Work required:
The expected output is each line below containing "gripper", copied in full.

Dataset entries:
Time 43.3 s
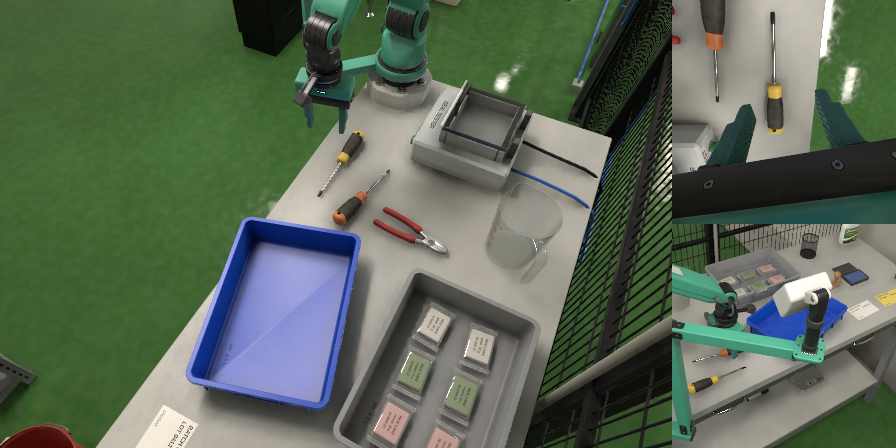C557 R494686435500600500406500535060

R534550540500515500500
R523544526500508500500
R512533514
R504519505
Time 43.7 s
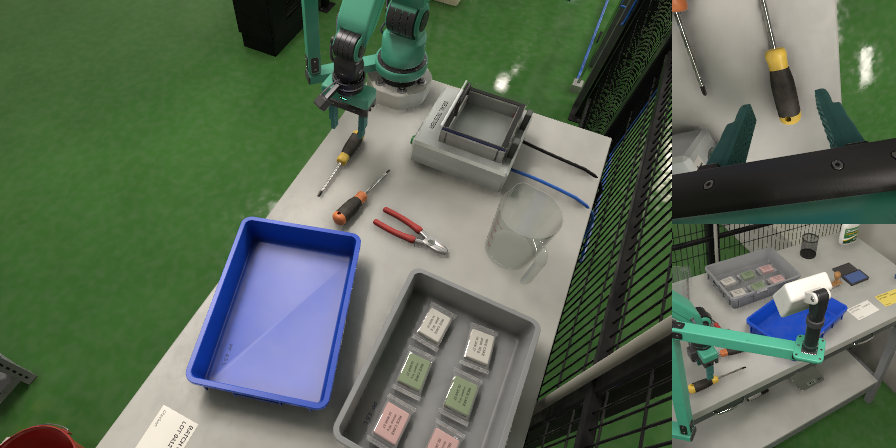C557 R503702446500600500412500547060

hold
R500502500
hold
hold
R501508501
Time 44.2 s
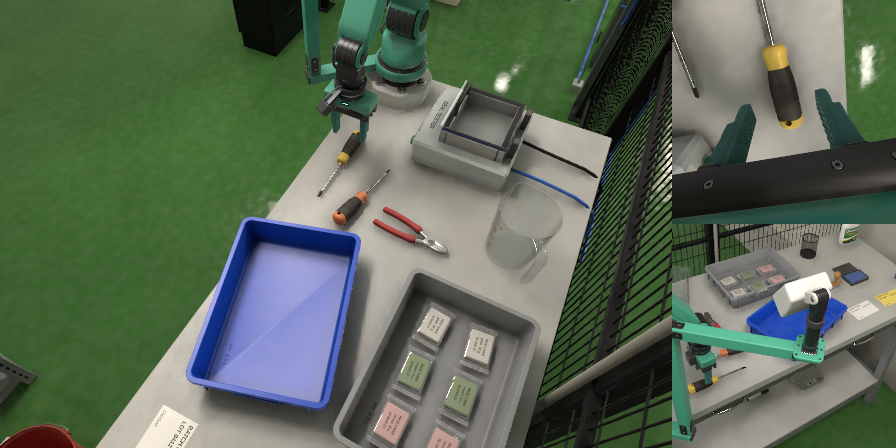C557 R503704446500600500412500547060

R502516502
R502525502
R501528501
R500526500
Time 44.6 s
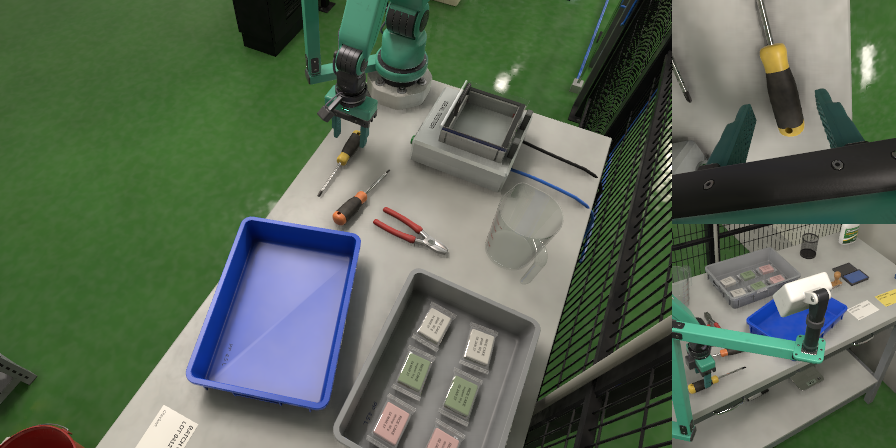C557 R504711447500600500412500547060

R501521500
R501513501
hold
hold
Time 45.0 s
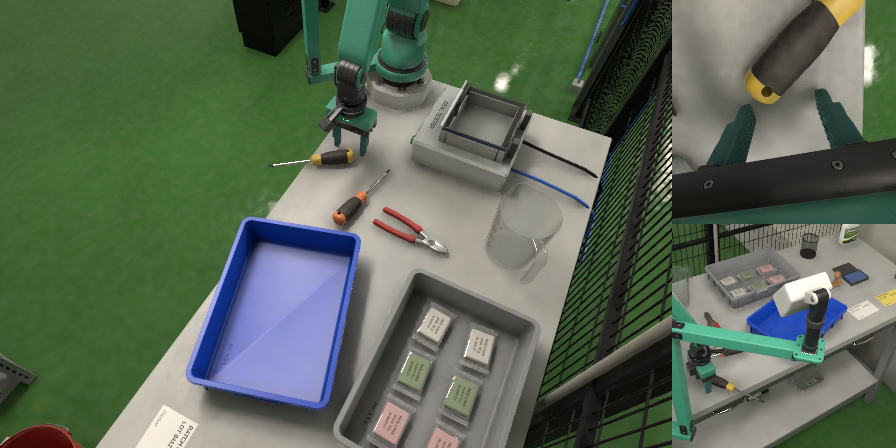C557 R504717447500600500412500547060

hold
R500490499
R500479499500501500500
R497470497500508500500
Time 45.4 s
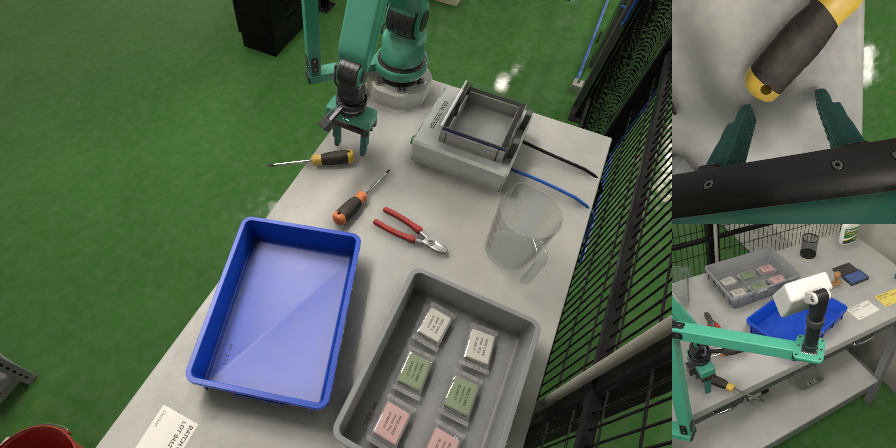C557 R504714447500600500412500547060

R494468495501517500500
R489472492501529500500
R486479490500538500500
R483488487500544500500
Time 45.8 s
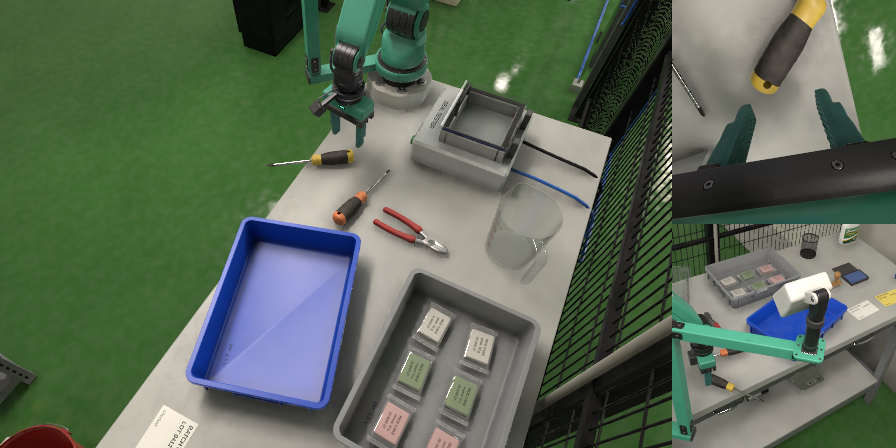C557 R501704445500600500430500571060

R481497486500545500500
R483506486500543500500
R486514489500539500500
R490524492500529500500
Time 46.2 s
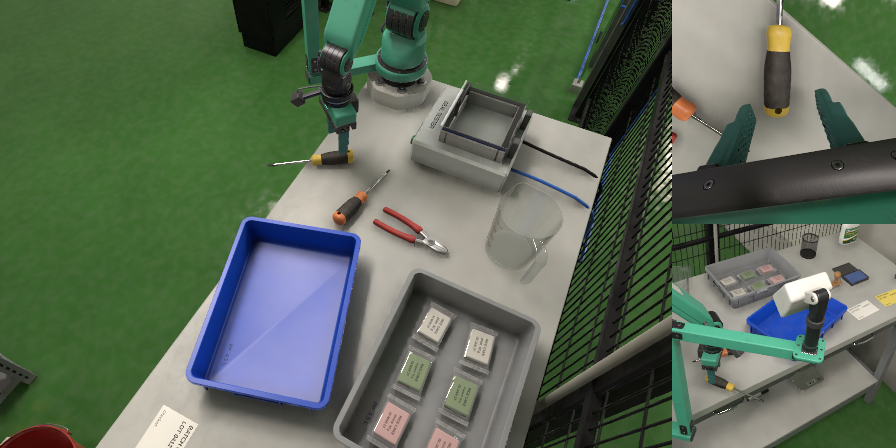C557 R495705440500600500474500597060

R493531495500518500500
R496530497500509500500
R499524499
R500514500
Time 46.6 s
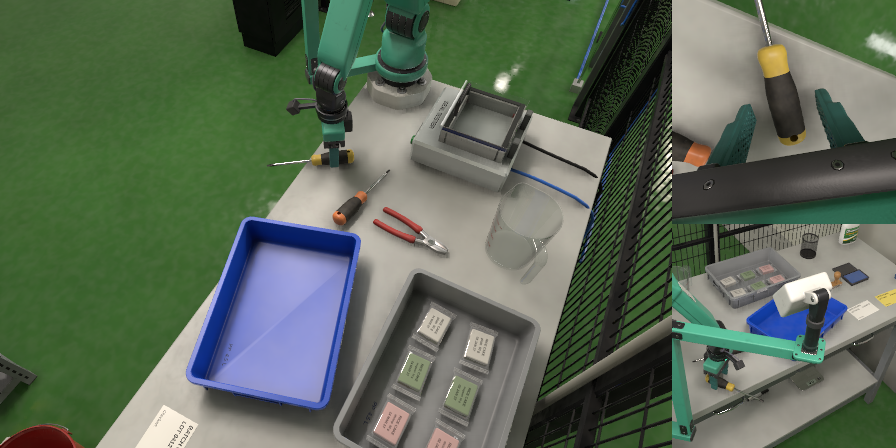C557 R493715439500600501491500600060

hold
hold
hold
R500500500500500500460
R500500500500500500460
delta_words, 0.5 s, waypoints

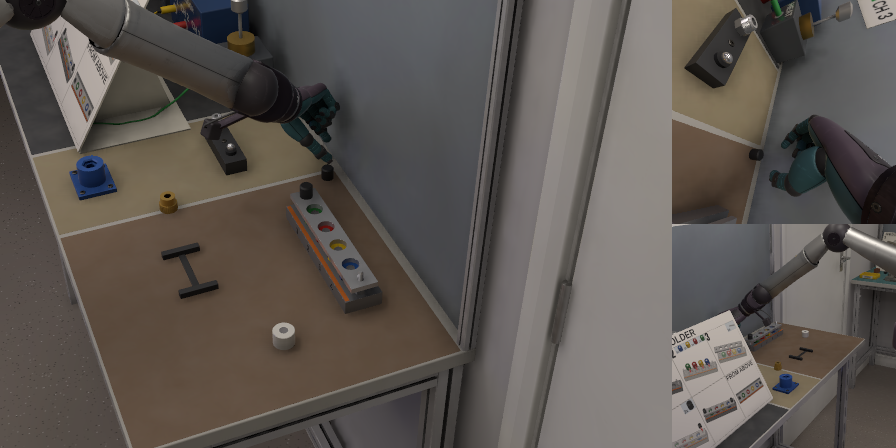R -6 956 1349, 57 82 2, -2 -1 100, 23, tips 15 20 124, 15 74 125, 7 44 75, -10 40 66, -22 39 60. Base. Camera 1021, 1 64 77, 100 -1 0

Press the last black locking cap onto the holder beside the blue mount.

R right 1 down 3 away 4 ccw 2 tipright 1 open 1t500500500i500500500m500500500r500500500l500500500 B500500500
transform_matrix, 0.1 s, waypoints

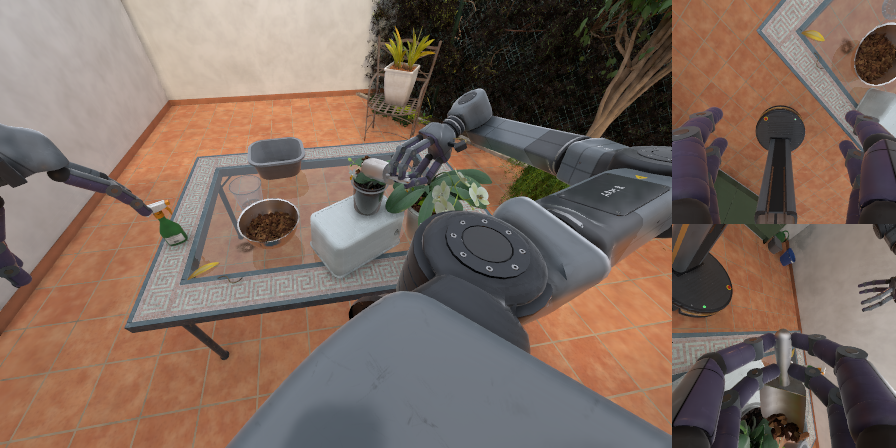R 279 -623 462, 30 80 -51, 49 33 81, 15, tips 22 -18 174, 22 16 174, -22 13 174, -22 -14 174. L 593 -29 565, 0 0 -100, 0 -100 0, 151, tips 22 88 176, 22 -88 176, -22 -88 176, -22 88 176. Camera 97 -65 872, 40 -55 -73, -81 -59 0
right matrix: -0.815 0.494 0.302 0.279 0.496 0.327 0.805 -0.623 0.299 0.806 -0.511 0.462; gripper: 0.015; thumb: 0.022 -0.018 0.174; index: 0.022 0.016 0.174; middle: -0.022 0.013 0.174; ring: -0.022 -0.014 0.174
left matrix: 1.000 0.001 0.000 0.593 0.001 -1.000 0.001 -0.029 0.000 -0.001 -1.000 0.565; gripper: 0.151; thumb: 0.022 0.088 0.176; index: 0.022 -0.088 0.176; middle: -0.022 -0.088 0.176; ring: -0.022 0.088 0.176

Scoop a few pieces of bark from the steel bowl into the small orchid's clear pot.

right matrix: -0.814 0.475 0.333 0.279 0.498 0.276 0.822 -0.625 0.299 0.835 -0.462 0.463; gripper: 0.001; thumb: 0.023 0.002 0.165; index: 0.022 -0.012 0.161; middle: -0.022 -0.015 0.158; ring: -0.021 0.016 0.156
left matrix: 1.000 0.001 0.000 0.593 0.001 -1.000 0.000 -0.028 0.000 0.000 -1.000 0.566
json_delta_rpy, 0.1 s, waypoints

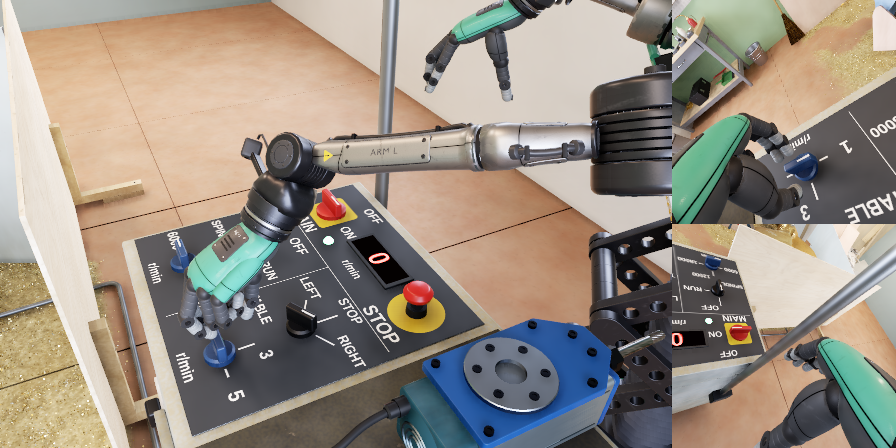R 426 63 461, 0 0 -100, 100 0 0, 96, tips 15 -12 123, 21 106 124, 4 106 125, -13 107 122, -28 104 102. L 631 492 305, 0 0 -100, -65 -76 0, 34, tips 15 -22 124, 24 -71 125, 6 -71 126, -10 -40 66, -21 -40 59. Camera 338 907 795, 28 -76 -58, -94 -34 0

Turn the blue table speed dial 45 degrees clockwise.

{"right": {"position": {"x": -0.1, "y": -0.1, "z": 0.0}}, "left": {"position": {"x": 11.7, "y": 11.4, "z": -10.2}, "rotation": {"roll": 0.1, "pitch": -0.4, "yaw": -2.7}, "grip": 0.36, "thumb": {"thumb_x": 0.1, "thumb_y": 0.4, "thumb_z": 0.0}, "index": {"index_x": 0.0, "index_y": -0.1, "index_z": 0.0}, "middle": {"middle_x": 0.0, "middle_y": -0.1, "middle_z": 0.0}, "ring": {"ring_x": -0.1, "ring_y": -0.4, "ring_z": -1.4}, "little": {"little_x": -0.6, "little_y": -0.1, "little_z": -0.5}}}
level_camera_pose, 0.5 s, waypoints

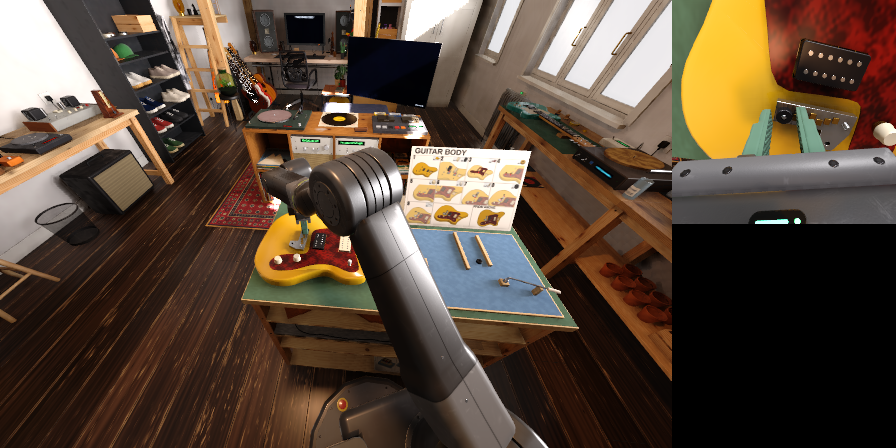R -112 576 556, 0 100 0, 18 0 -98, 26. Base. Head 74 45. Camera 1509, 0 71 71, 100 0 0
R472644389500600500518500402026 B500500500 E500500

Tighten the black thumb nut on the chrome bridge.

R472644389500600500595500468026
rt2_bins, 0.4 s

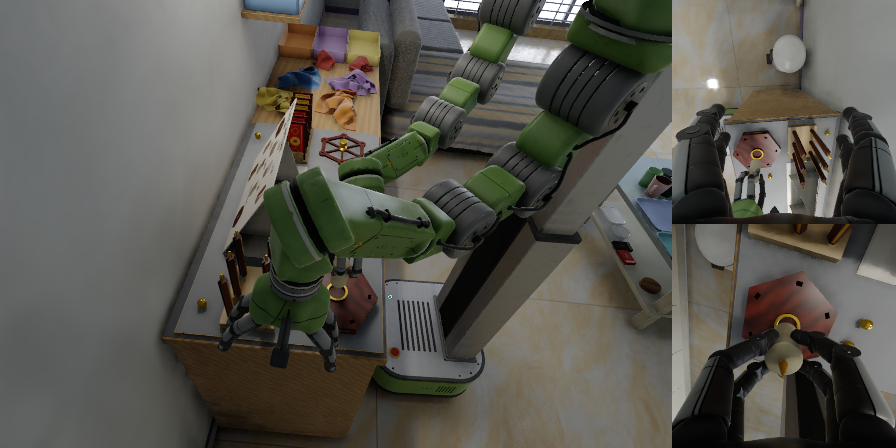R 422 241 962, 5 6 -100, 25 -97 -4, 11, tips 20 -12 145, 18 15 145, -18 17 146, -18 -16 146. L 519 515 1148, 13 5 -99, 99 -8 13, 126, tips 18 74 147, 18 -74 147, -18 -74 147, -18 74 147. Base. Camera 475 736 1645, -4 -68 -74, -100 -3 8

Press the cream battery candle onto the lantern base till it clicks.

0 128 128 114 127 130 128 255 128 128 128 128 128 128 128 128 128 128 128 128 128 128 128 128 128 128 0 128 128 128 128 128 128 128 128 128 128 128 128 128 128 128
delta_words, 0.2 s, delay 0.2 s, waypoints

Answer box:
right matrix: -0.815 0.494 0.302 0.279 0.496 0.327 0.805 -0.623 0.299 0.806 -0.511 0.462; gripper: 0.015; thumb: 0.022 -0.018 0.174; index: 0.022 0.016 0.174; middle: -0.022 0.013 0.174; ring: -0.022 -0.014 0.174
left matrix: 1.000 0.001 0.000 0.593 0.001 -1.000 0.001 -0.029 0.000 -0.001 -1.000 0.565; gripper: 0.151; thumb: 0.022 0.088 0.176; index: 0.022 -0.088 0.176; middle: -0.022 -0.088 0.176; ring: -0.022 0.088 0.176
right matrix: -0.814 0.475 0.333 0.279 0.498 0.276 0.822 -0.625 0.299 0.835 -0.462 0.463; gripper: 0.001; thumb: 0.023 0.002 0.165; index: 0.022 -0.012 0.161; middle: -0.022 -0.015 0.158; ring: -0.021 0.016 0.156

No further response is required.